Yes, that's right. We've just entered paging mode.
I just made the commit available which solved the issue on the double fault caused by the page fault. The issue came from the halt&catch fire instruction, because it releases after an interrupt.
I had some issues with paging because I didn't map the VGA memory and the Stack.
These two are now solved.
So what is paging precisely?
Paging is using tables in the CPU to translate virtual addresses into actual physically accessible memory.
How do we do that?
Well to explain that we're going to split the memory up in parts. We're also going to split your memory addresses up in parts. Further more we'll expect the Intel CPU to be in 32-bits protected mode, so our linear addresses reach up to 4 GiB.
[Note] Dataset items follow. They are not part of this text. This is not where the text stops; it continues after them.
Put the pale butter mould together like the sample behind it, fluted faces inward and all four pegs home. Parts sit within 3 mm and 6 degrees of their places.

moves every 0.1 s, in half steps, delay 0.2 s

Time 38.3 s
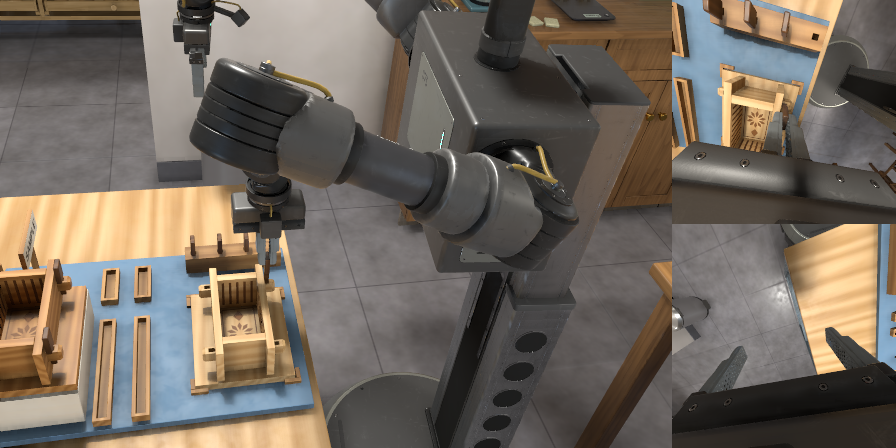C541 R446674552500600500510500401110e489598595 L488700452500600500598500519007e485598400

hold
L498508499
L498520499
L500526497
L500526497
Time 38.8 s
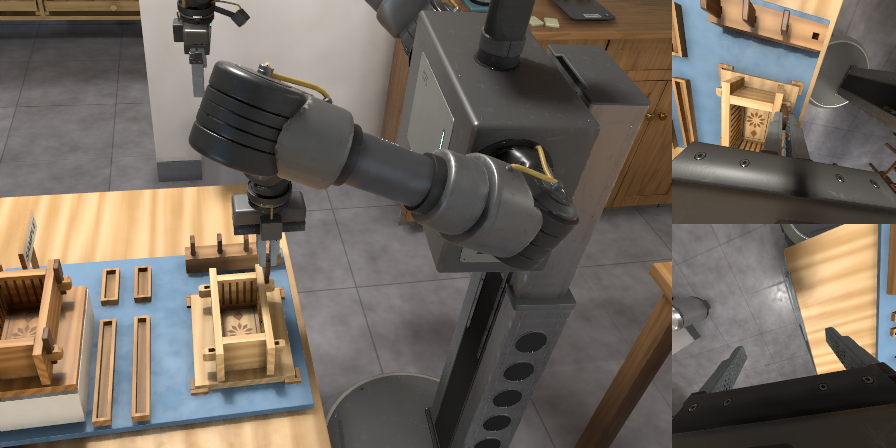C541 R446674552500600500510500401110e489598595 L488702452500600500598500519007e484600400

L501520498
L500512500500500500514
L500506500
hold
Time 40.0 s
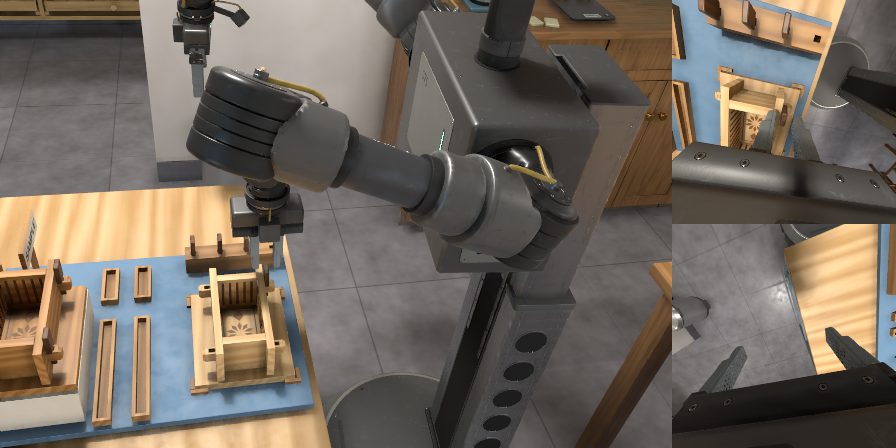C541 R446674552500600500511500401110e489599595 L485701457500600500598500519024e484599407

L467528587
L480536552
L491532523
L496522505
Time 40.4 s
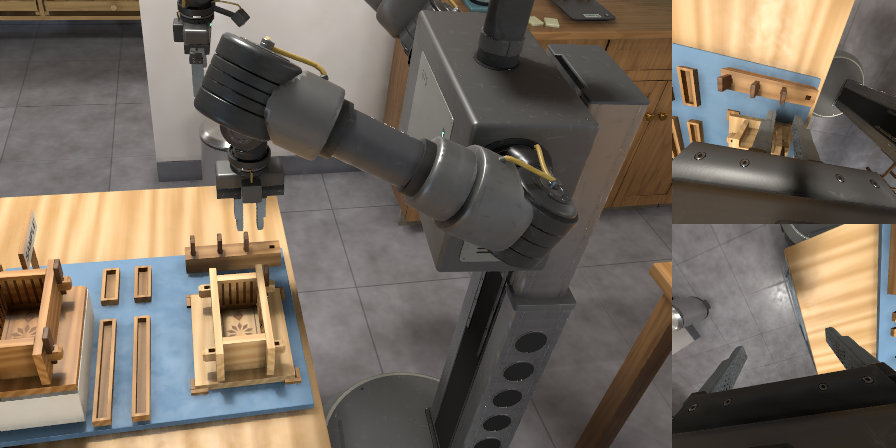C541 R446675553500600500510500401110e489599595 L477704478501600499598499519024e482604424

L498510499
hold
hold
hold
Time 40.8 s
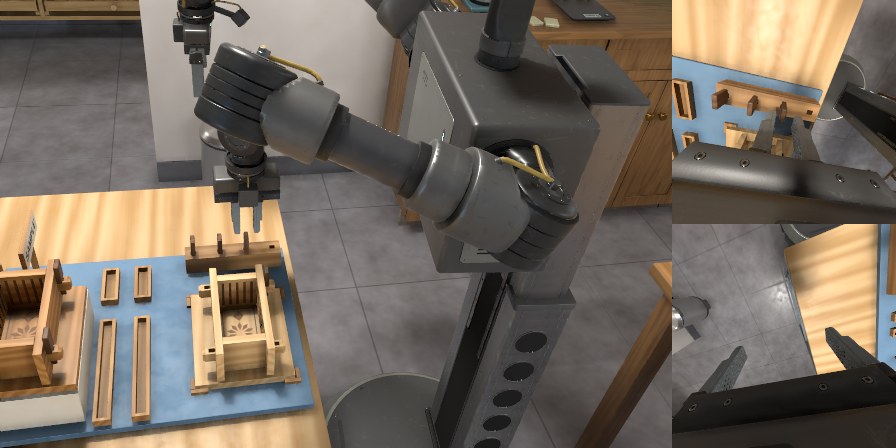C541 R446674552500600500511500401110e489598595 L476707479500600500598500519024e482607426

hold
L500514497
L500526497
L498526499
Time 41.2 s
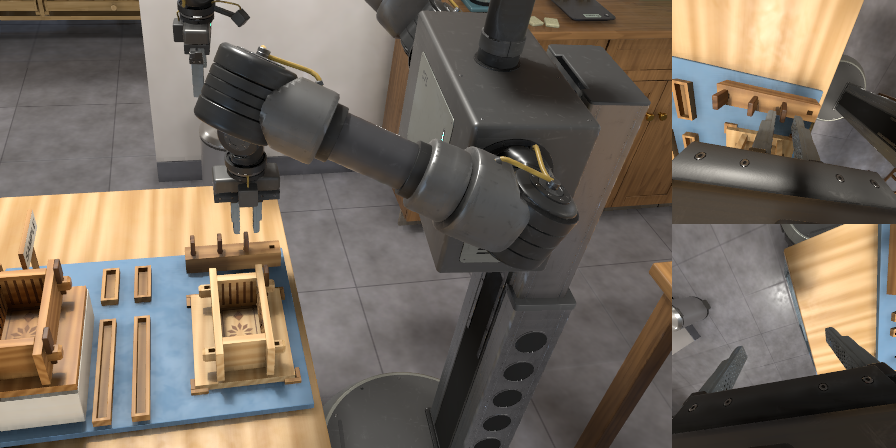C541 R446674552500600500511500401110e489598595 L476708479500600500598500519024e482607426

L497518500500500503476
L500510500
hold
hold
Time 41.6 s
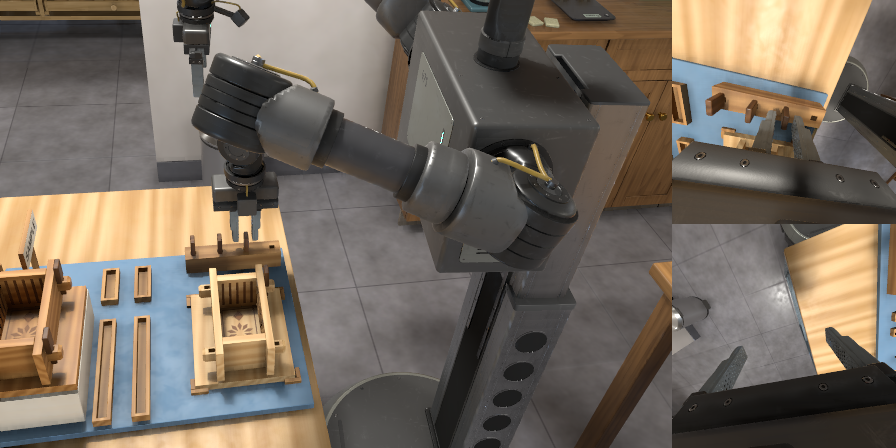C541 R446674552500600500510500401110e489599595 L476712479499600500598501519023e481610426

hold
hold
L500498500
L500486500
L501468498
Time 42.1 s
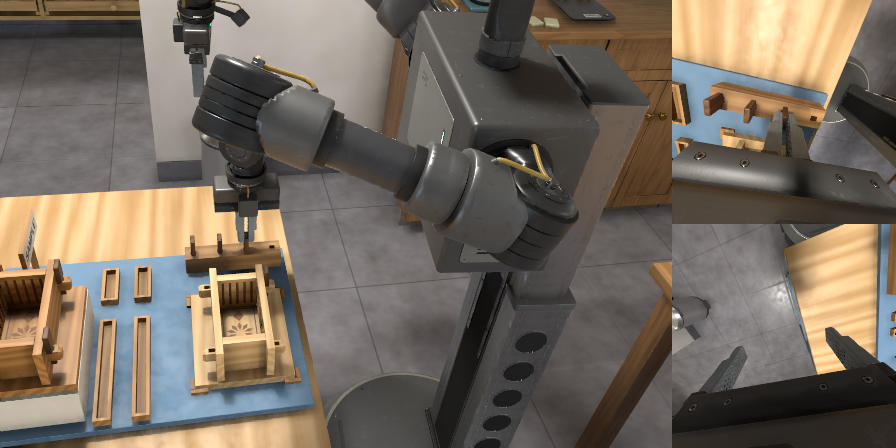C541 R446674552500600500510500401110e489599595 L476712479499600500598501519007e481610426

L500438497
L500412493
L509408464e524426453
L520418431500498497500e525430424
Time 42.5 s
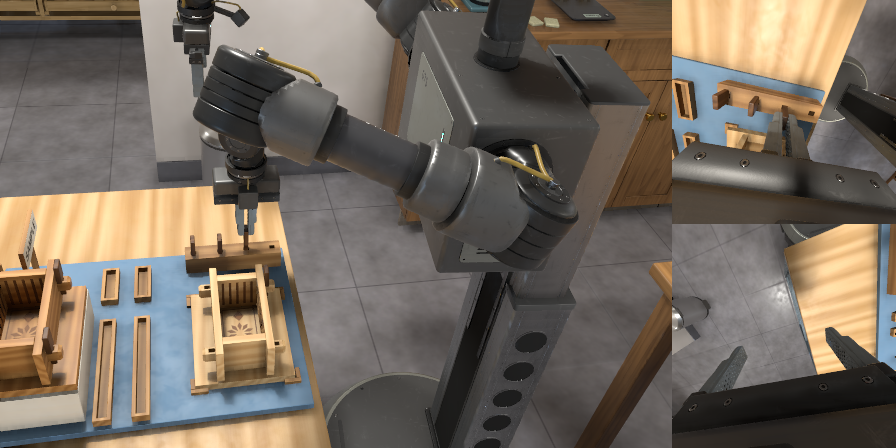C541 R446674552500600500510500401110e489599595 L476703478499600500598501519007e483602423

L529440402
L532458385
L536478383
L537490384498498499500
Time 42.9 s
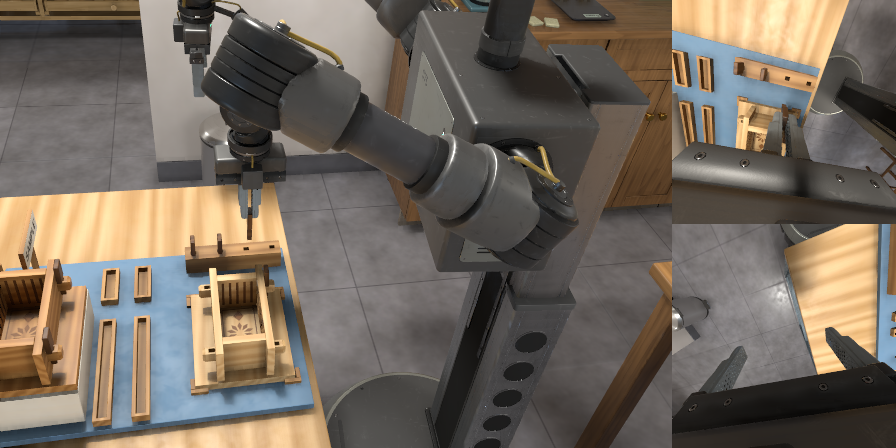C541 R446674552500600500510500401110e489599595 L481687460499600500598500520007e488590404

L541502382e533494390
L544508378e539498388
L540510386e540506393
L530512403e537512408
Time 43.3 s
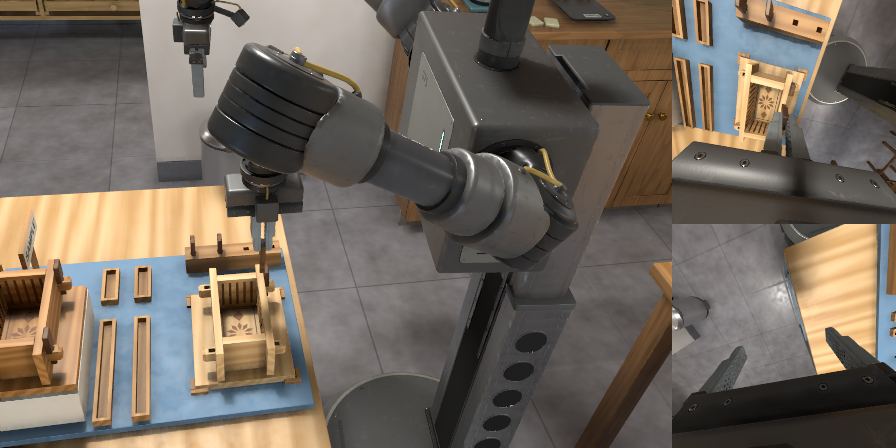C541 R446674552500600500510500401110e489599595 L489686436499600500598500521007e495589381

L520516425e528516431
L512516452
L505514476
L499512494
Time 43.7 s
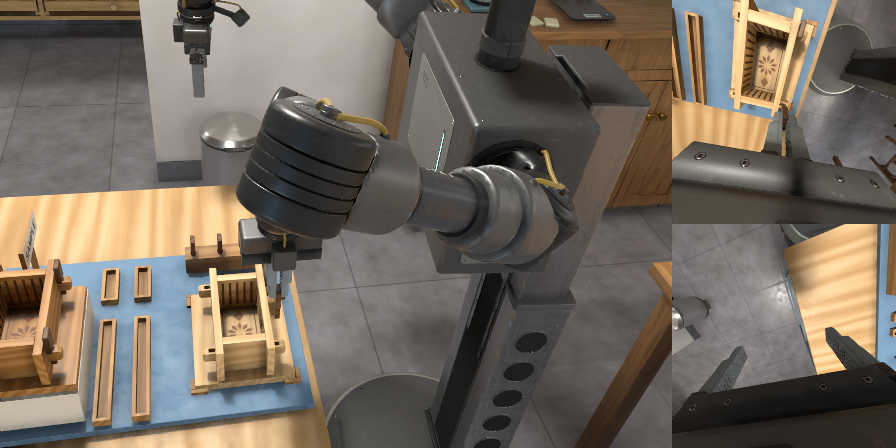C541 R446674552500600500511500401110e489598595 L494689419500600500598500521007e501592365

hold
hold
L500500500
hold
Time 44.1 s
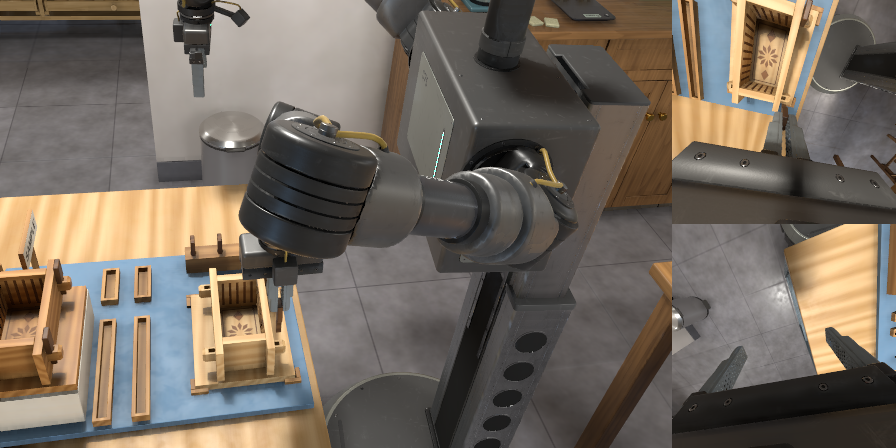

The memory is divided into pages, each being 4096 bytes (or 4 KiB) in size. So that means we have about 1 million pages. To reference these pages, we're going to need page tables.
Each page table is exactly 1 page in size, with each entry being 4 bytes. That means only 1024 pages can be accessed in a single page table. If you've been paying attention you can see that this only references 0.1% of all the memory space.
That's somewhat of an issue, but because the designers at Intel aren't stupid, they've created what they call a page directory. Now this page directory also holds 1024 entries of a 4 bytes each. These entries point to the page tables. That means we've now got 1024*1024 pages. That's more like it.
Now, if you don't understand the way this works, you should probably read the Intel manual Volume 3A, chapter 6. It also covers PAE and Long mode paging. Further more it holds the flags required for the implementation.
All the cache bits are set to 0, so the default mode gets used.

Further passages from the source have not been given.